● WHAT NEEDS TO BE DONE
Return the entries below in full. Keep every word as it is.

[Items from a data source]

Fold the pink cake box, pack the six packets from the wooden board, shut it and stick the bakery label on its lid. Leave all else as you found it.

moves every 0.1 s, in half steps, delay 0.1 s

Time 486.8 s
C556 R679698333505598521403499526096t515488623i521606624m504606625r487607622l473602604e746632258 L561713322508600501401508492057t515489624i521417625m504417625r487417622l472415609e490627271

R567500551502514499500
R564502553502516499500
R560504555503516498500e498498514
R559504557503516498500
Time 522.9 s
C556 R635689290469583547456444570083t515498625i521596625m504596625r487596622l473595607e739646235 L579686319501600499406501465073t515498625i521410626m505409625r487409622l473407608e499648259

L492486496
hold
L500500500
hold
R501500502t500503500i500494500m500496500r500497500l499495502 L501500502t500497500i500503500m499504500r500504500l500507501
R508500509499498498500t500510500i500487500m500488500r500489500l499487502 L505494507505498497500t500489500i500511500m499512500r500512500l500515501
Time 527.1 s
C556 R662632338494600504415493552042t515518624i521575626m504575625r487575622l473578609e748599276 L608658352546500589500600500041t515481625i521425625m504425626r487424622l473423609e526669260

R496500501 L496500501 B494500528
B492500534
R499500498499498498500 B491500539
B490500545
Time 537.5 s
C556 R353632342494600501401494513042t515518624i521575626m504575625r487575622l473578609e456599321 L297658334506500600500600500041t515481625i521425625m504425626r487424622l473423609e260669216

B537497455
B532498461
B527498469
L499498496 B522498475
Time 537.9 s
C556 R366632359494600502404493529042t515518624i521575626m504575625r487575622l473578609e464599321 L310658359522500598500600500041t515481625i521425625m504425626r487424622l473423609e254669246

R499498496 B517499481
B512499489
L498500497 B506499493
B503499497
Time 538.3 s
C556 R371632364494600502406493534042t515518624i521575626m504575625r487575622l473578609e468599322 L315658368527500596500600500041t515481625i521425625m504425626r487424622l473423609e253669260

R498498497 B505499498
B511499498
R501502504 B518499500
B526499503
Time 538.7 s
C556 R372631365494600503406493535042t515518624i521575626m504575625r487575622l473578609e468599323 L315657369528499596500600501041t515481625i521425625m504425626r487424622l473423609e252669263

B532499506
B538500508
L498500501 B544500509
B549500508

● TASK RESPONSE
Fold the pink cake box, pack the six packets from the wooden board, shut it and stick the bakery label on its lid. Leave all else as you found it.

moves every 0.1 s, in half steps, delay 0.1 s

Time 486.8 s
C556 R679698333505598521403499526096t515488623i521606624m504606625r487607622l473602604e746632258 L561713322508600501401508492057t515489624i521417625m504417625r487417622l472415609e490627271

R567500551502514499500
R564502553502516499500
R560504555503516498500e498498514
R559504557503516498500
Time 522.9 s
C556 R635689290469583547456444570083t515498625i521596625m504596625r487596622l473595607e739646235 L579686319501600499406501465073t515498625i521410626m505409625r487409622l473407608e499648259

L492486496
hold
L500500500
hold
R501500502t500503500i500494500m500496500r500497500l499495502 L501500502t500497500i500503500m499504500r500504500l500507501
R508500509499498498500t500510500i500487500m500488500r500489500l499487502 L505494507505498497500t500489500i500511500m499512500r500512500l500515501
Time 527.1 s
C556 R662632338494600504415493552042t515518624i521575626m504575625r487575622l473578609e748599276 L608658352546500589500600500041t515481625i521425625m504425626r487424622l473423609e526669260

R496500501 L496500501 B494500528
B492500534
R499500498499498498500 B491500539
B490500545
Time 537.5 s
C556 R353632342494600501401494513042t515518624i521575626m504575625r487575622l473578609e456599321 L297658334506500600500600500041t515481625i521425625m504425626r487424622l473423609e260669216

B537497455
B532498461
B527498469
L499498496 B522498475
Time 537.9 s
C556 R366632359494600502404493529042t515518624i521575626m504575625r487575622l473578609e464599321 L310658359522500598500600500041t515481625i521425625m504425626r487424622l473423609e254669246

R499498496 B517499481
B512499489
L498500497 B506499493
B503499497
Time 538.3 s
C556 R371632364494600502406493534042t515518624i521575626m504575625r487575622l473578609e468599322 L315658368527500596500600500041t515481625i521425625m504425626r487424622l473423609e253669260

R498498497 B505499498
B511499498
R501502504 B518499500
B526499503
Time 538.7 s
C556 R372631365494600503406493535042t515518624i521575626m504575625r487575622l473578609e468599323 L315657369528499596500600501041t515481625i521425625m504425626r487424622l473423609e252669263

B532499506
B538500508
L498500501 B544500509
B549500508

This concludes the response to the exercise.